Les sanctions possibles sont énumérées par l’article R.811-13-1 du Code de l’éducation et vont de l’avertissement à l’exclusion définitive de tout établissement public d’enseignement supérieur. Entre ces deux extrêmes figurent notamment le blâme, la mesure de responsabilisation ou encore l’exclusion temporaire.

Toute sanction disciplinaire peut faire l’objet d’un recours devant le juge administratif afin d’en demander l’annulation. Plusieurs moyens peuvent être invoqués : la disproportion de la sanction, l’absence de preuve de l’implication personnelle de l’étudiant ou encore des irrégularités procédurales, comme l’absence d’information sur le droit de se taire ou sur la possibilité d’être assisté.

L’intérêt du référé pour suspendre rapidement une sanction

Le recours en annulation devant le tribunal administratif n’a pas d’effet suspensif. En pratique, une sanction disciplinaire s’applique immédiatement, alors même qu’un recours a été introduit.

Or les procédures au fond peuvent durer près de deux ans, ce qui est particulièrement problématique dans le cadre d’études supérieures où une exclusion, même temporaire, peut compromettre une année universitaire.

C’est dans ce contexte que la procédure de référé-suspension prévue par l’article L.521-1 du Code de justice administrative prend tout son intérêt. Elle permet de demander au juge des référés la suspension de l’exécution de la sanction dans un délai généralement compris entre trois semaines et deux mois.

Si la suspension est accordée, la sanction cesse provisoirement de produire ses effets, permettant par exemple à l’étudiant de reprendre ses cours dans l’attente du jugement au fond.

Les conditions pour obtenir la suspension d’une sanction

Pour obtenir une suspension, deux conditions principales doivent être réunies.

La première est l’urgence. L’étudiant doit démontrer que l’exécution de la sanction porte une atteinte grave et immédiate à sa situation. La jurisprudence montre que cette condition est appréciée de manière concrète.

Ainsi, les juges considèrent souvent que l’urgence n’est pas caractérisée pour les sanctions légères, comme un avertissement. Les tribunaux administratifs ont par exemple jugé que la simple présence d’un avertissement au dossier, susceptible d’affecter une future candidature en master, ne constituait pas une atteinte suffisamment immédiate.

En revanche, l’urgence est plus facilement reconnue en cas d’exclusion temporaire, notamment lorsque l’étudiant ne peut plus accéder aux cours ou se réinscrire dans sa formation. Dans certaines décisions, une exclusion de plusieurs mois a été jugée suffisamment grave pour justifier l’intervention du juge des référés.

La seconde condition est l’existence d’un doute sérieux sur la légalité de la décision disciplinaire.
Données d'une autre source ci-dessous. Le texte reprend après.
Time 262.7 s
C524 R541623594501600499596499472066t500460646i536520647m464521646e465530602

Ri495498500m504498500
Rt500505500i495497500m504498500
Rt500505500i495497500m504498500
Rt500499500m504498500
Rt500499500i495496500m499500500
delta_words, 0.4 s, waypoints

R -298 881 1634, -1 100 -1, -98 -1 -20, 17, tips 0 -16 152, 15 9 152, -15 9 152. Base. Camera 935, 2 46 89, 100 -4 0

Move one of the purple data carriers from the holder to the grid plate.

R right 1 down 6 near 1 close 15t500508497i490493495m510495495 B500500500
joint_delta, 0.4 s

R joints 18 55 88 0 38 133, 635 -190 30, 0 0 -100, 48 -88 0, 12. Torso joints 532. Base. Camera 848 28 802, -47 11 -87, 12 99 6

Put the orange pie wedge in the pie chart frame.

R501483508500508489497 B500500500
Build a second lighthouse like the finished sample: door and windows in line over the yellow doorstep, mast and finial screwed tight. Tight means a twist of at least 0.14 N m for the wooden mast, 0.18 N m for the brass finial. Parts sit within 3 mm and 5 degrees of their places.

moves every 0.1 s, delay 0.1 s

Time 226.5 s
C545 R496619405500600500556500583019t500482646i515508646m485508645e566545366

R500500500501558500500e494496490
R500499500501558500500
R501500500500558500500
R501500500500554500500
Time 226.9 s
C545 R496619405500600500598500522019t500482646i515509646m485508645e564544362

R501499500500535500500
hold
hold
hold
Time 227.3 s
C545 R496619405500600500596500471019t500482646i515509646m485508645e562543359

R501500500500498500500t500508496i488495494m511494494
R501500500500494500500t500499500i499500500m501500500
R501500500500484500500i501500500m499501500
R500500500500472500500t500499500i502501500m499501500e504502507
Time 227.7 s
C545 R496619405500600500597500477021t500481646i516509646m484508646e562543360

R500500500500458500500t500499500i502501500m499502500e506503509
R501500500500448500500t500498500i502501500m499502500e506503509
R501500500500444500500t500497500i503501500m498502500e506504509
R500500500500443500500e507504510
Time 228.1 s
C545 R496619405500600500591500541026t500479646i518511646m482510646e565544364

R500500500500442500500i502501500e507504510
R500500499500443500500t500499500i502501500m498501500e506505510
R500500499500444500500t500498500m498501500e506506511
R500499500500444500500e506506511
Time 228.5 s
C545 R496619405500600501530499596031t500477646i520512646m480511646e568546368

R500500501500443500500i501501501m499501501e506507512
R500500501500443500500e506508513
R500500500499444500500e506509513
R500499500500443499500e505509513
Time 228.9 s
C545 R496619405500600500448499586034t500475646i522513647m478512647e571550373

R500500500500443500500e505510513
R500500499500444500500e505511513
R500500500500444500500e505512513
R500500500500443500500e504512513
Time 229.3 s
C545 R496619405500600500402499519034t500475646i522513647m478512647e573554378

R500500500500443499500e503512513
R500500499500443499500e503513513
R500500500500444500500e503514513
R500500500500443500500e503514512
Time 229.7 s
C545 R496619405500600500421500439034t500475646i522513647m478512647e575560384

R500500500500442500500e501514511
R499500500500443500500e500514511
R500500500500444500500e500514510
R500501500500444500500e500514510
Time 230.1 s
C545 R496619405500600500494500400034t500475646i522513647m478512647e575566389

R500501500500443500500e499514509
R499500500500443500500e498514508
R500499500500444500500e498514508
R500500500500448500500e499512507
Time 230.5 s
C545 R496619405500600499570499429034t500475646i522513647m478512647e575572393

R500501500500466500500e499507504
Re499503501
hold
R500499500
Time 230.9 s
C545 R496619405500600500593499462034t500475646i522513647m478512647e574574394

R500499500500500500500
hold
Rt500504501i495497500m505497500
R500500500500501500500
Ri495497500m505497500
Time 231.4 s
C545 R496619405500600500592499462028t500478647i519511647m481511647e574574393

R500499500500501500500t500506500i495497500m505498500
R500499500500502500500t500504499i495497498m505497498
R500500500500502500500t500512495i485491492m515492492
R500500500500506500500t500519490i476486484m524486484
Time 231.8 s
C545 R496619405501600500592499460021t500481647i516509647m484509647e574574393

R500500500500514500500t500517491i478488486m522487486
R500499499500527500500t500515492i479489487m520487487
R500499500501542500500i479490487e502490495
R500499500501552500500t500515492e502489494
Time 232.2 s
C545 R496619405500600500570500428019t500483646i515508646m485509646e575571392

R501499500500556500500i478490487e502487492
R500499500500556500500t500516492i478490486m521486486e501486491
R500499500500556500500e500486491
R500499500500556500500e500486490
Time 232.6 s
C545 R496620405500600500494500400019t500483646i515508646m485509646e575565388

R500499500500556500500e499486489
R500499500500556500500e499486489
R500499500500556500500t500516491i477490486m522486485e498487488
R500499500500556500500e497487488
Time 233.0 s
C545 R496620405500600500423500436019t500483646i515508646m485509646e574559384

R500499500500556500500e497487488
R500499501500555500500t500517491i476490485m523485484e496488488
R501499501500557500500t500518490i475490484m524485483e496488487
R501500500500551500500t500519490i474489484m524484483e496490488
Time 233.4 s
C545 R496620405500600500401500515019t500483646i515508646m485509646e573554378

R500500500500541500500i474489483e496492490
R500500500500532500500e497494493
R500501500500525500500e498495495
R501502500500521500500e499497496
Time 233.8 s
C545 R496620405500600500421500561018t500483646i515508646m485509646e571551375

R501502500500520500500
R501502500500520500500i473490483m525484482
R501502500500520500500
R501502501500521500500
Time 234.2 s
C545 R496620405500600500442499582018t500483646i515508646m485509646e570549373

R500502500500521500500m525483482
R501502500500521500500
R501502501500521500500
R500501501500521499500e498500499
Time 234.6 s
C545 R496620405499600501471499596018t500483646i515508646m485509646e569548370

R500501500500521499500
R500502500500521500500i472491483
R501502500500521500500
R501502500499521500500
Ce doute peut résulter de plusieurs éléments.

Les juridictions administratives ont ainsi suspendu des sanctions en raison d’irrégularités de procédure, par exemple lorsque l’étudiant n’avait pas été correctement informé de l’ouverture de la procédure disciplinaire.

Le doute sérieux peut également découler de la disproportion de la sanction. Dans une affaire relative à des faits de bizutage ayant entraîné l’hospitalisation d’un étudiant, le juge des référés a considéré que l’exclusion de quatre ans de toute université publique était excessive au regard des circonstances.

Enfin, les juges peuvent suspendre une sanction lorsque le lien entre les faits reprochés et le fonctionnement de l’établissement n’est pas suffisamment établi, notamment lorsque les faits se sont déroulés en dehors de l’université.

La contestation d’une sanction disciplinaire universitaire suppose donc une analyse précise du dossier et de la procédure disciplinaire. Le référé constitue souvent un levier déterminant pour protéger rapidement la situation académique de l’étudiant, dans l’attente de la décision définitive du juge administratif.